Kik Could Have Benefited From Traditional Capital Markets Lawyer

This past week, Kik, a company that raised over $100 million in an initial coin offering (ICO), lost a long legal battle with the Securities and Exchange Commission (SEC). The courts determined that Kik had raised capital in an unregistered securities offering thus transgressing securities law.

At one point, Kik had positioned the fight with the SEC as representative of the entire digital asset industry enlisting support from other high profile blockchain-based firms – support that wavered as details of the offering surfaced. In the end, Kik must have spent millions of dollars defending itself instead of seeking a settlement.

Crowdfund Insider has received some commentary from Philip Moustakis, a former senior counsel at the SEC who investigated and litigated the SEC’s first-ever Bitcoin-related enforcement action and was a member of the SEC’s Cyber Unit. Moustakis is currently counsel at Seward & Kissel LLP.

Moustakis said that the Kik ruling along with the Telegram settlement should put to rest the question of whether a different set of rules applies to the offer and sale of an investment contract simply because the issuer used a new technology in connection with the offering.

Telegram raised well over a billion dollars in a token offering but the end result was a capitulation with the SEC and a fine of $18.5 million.

“Both Kik and Telegram engaged in traditional capital raises and could have benefitted from the advice of a traditional capital markets lawyer,” said Moustakis. “The SEC is a principals based regulator, and it will assert its jurisdiction over any securities offering or transaction, as it has done since the onset of the ICO craze, regardless of the technology used to facilitate such an offering.”

Moustakis said it was folly to think that existing rules do not apply when companies using novel technology to raise capital from investors and the SEC will act accordingly when companies cross the securities line.
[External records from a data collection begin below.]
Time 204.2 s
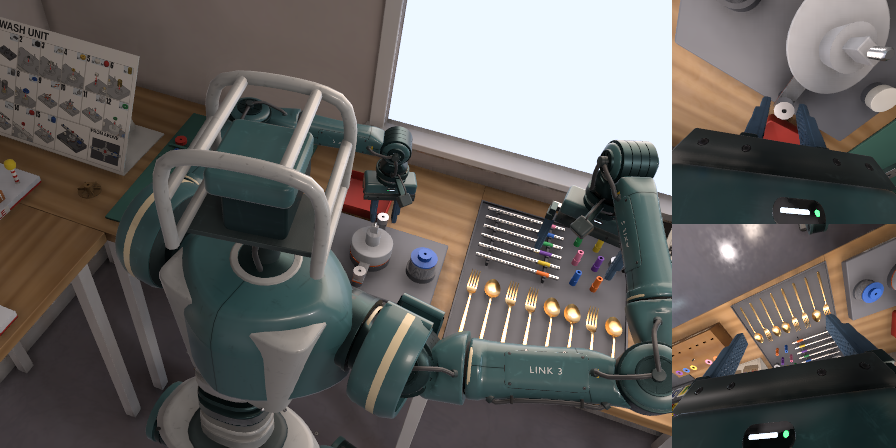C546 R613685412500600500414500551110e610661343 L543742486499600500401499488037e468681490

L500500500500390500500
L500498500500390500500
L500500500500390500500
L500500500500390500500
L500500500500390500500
“In my view, the Kik ruling, together with the Telegram ruling, the SEC’s DAO Report, public admonitions by Bill Hinman, Director of the Division of Corporation Finance, Commissioner Jackson and Chairman Clayton, the Gladius Network, AirFox, and Paragon Coin Inc. settlements, and the SEC’s many enforcement actions in the digital asset space, going back to the very first one involving Bitcoin Savings & Trust, a bitcoin-denominated Ponzi scheme, have brought important clarity to the industry,” added Moustakis. ” This body of work is important in another respect.  At some point, another new, exciting technology that lends itself to facilitating securities offerings will come along.  And some folks, whether out of an abundance of innocent enthusiasm for the promise of the new technology, as it seems was often the case with the ICO craze, or simply out of greed, will decide the old rules no longer apply.  When that happens, no one should be surprised that, once again, the SEC flexes its muscles and the prosecutions follow.”